The given sequence is not arithmetic sequence
Solution:
Given sequence is:
[tex]\frac{1}{3} , \frac{2}{3} , \frac{4}{3} , \frac{8}{3} , \frac{16}{3}[/tex]
We have to find if the above sequence is arithmetic sequence or not
An arithmetic sequence is a sequence of numbers such that the difference of any two successive members of the sequence is a constant
Here in the given sequence
[tex]\text{ first term } = a_1 = \frac{1}{3}\\\\\text{ second term } = a_2 = \frac{2}{3}\\\\\text{ third term } = a_3 = \frac{4}{3}\\\\\text{ fourth term } = a_4 = \frac{8}{3}\\\\\text{ fifth term } = a_5 = \frac{16}{3}[/tex]

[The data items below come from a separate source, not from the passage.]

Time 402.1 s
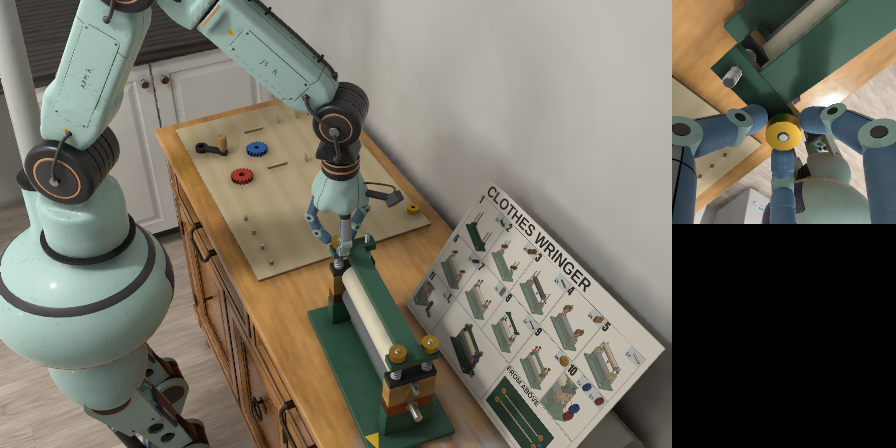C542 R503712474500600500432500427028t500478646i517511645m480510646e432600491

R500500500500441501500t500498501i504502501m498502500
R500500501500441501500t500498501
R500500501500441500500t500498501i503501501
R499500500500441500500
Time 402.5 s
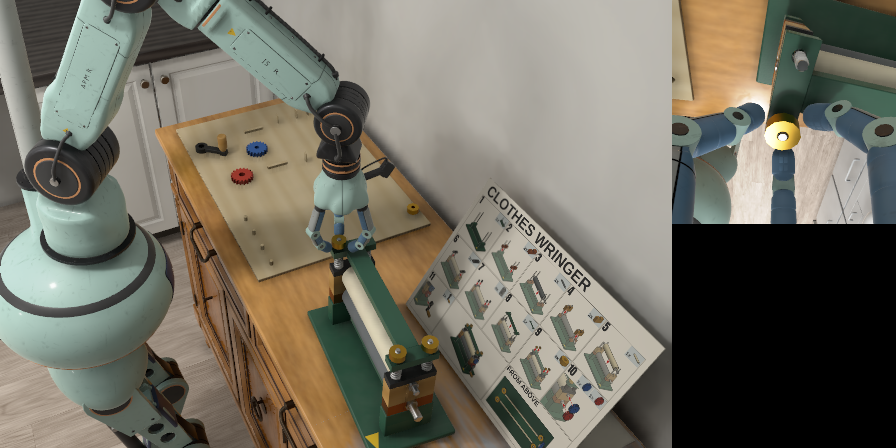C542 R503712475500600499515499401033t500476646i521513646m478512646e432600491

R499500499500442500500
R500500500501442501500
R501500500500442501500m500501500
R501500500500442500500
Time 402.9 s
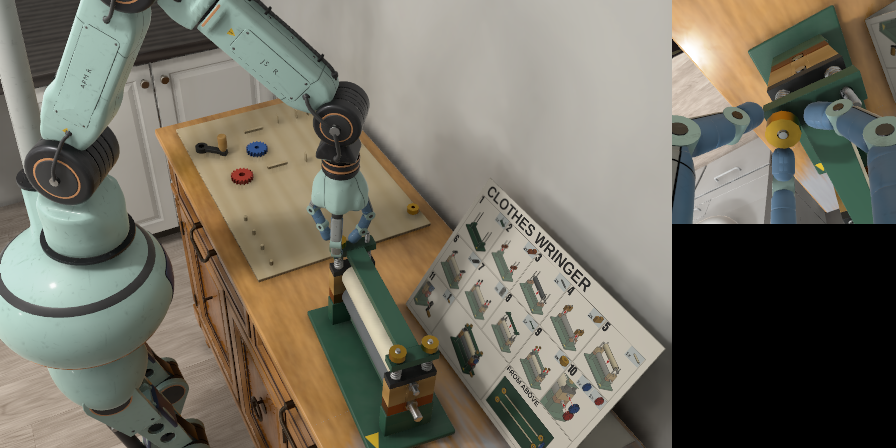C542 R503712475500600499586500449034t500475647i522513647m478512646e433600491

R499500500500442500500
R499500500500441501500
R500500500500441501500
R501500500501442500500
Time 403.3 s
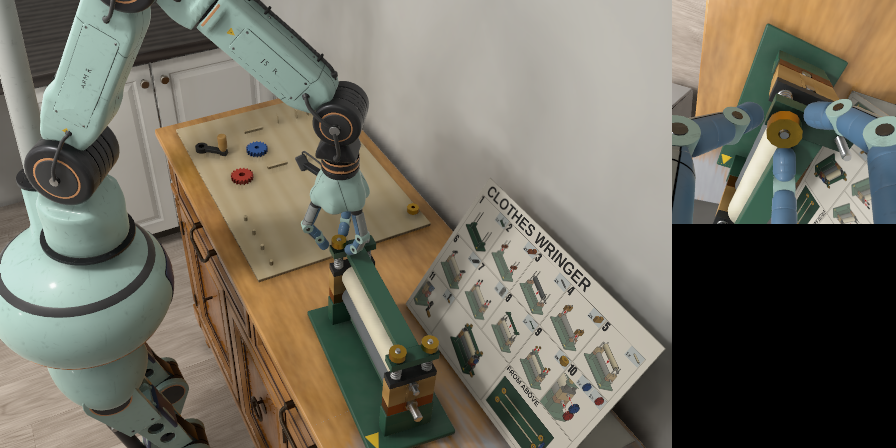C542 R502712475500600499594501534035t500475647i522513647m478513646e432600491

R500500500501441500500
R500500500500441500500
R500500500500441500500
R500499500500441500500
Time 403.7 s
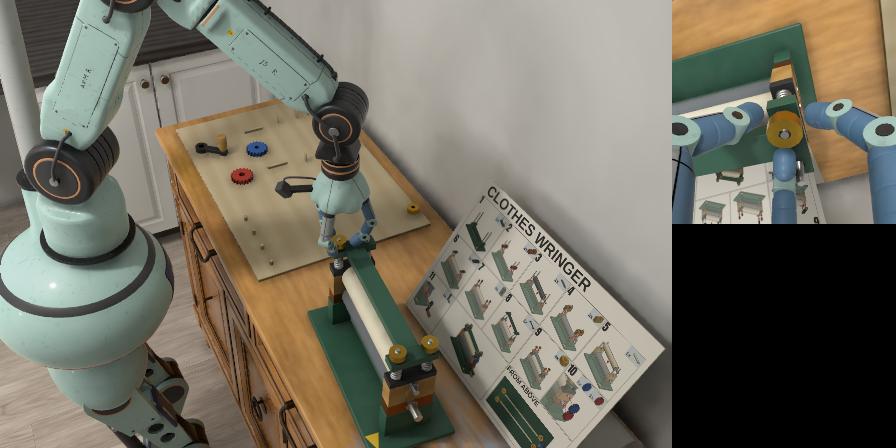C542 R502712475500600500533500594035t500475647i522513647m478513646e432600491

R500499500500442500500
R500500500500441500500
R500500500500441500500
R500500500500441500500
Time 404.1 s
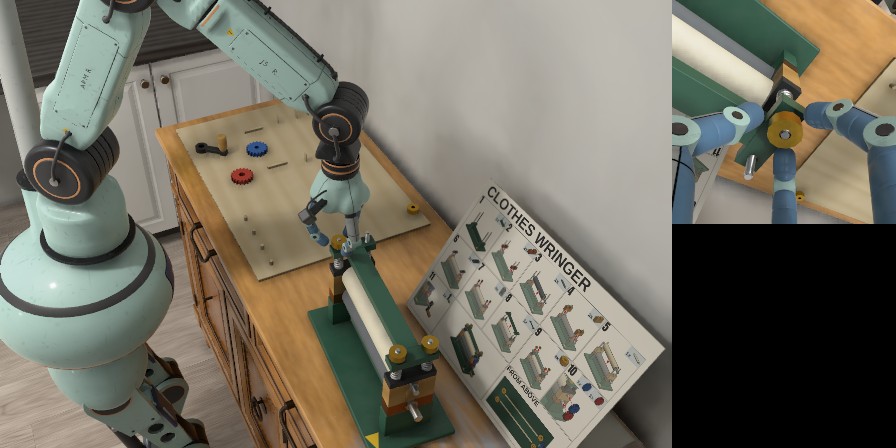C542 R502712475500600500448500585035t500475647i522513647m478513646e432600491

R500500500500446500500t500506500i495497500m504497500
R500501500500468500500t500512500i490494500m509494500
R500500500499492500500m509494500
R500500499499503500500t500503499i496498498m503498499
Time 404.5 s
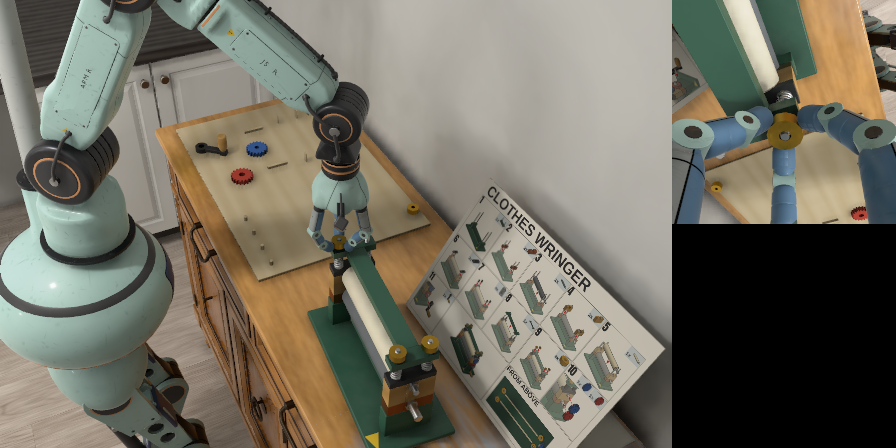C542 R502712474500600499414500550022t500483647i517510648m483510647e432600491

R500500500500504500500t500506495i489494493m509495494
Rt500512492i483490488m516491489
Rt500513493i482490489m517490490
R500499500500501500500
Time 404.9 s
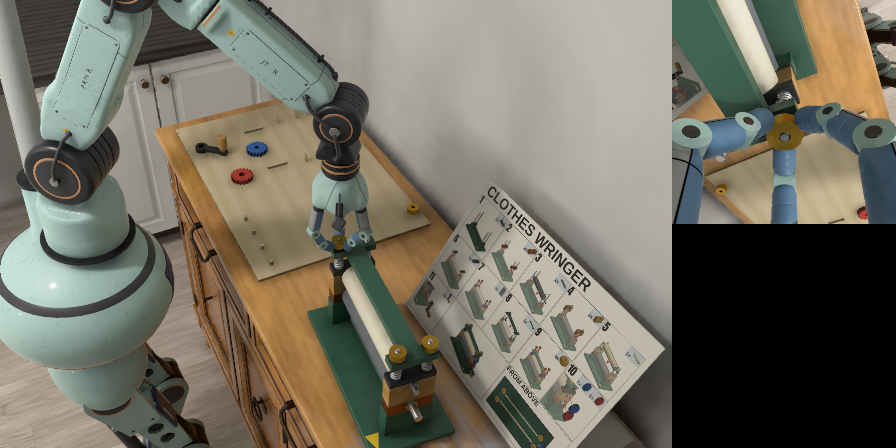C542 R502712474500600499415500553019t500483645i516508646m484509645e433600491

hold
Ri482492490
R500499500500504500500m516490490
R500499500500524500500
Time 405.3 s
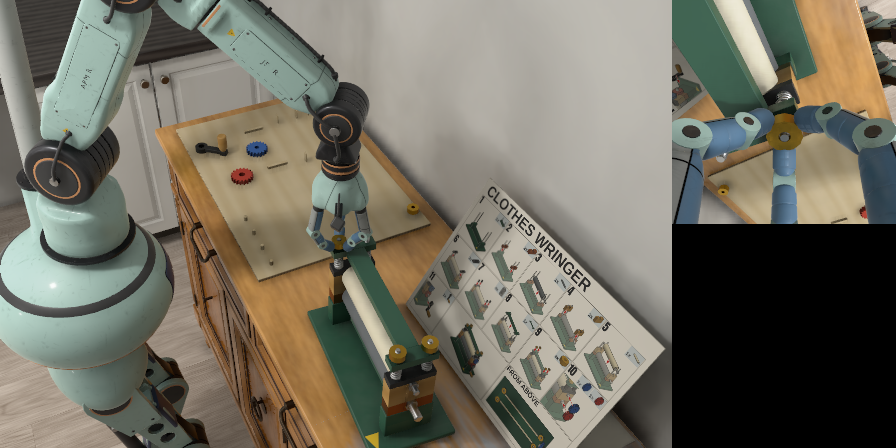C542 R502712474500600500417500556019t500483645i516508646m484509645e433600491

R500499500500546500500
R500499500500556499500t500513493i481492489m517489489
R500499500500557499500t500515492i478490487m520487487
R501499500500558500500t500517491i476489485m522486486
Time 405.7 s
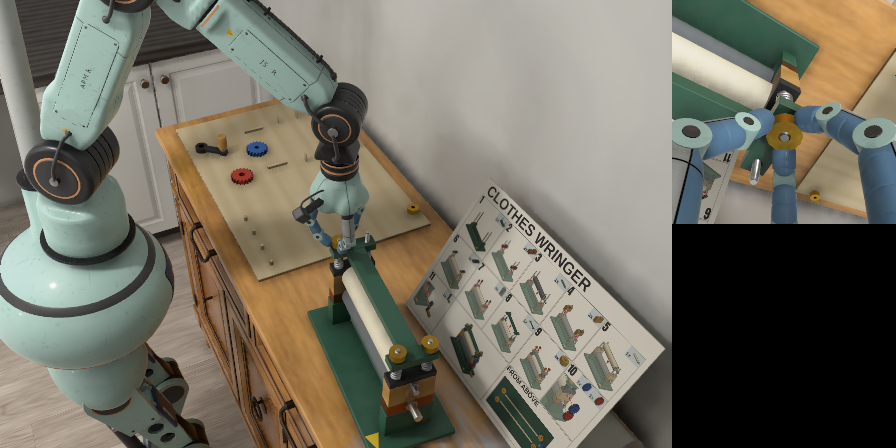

Let us find the difference between terms
[tex]a_2 - a_1 = \frac{2}{3} - \frac{1}{3} = \frac{1}{3}[/tex]
[tex]a_3 - a_2 = \frac{4}{3} - \frac{2}{3} = \frac{2}{3}[/tex]
[tex]a_4 - a_3 = \frac{8}{3} - \frac{4}{3} = \frac{4}{3}[/tex]
[tex]a_5 - a_4 = \frac{16}{3} - \frac{8}{3} = \frac{8}{3}[/tex]
Thus the difference between terms is not constant
So the given sequence is not arithmetic sequence